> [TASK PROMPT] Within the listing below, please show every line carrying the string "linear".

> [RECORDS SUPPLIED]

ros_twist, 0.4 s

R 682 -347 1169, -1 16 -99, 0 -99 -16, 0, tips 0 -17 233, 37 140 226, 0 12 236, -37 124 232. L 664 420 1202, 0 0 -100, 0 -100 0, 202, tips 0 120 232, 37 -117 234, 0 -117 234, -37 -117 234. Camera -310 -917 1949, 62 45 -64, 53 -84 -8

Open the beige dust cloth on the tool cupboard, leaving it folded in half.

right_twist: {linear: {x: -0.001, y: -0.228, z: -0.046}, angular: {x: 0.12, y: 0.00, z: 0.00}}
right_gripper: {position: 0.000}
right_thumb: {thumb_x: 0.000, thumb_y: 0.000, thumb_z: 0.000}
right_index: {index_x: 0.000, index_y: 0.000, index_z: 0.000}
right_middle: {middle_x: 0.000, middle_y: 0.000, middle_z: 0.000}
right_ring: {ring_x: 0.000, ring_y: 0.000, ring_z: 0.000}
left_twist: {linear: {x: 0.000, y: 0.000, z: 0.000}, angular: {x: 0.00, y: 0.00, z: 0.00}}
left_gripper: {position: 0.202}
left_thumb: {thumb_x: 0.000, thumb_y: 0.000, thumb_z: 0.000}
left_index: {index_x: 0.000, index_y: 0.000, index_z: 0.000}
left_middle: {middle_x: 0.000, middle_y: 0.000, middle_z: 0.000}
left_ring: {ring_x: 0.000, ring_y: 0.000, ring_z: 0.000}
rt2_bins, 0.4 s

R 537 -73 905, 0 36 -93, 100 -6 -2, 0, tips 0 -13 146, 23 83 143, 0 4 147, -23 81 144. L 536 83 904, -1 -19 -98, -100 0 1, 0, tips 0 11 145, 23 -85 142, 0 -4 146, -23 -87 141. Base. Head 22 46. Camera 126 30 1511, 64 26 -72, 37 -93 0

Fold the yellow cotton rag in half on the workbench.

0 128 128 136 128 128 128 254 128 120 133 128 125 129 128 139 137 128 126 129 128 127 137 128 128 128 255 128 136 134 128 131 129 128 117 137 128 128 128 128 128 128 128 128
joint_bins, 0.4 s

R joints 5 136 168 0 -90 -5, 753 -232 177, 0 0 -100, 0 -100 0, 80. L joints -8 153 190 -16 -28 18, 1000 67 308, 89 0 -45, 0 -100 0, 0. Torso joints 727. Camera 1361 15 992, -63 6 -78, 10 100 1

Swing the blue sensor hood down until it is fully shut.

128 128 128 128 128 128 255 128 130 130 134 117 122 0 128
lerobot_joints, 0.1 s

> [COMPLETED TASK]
right_twist: {linear: {x: -0.001, y: -0.228, z: -0.046}, angular: {x: 0.12, y: 0.00, z: 0.00}}
left_twist: {linear: {x: 0.000, y: 0.000, z: 0.000}, angular: {x: 0.00, y: 0.00, z: 0.00}}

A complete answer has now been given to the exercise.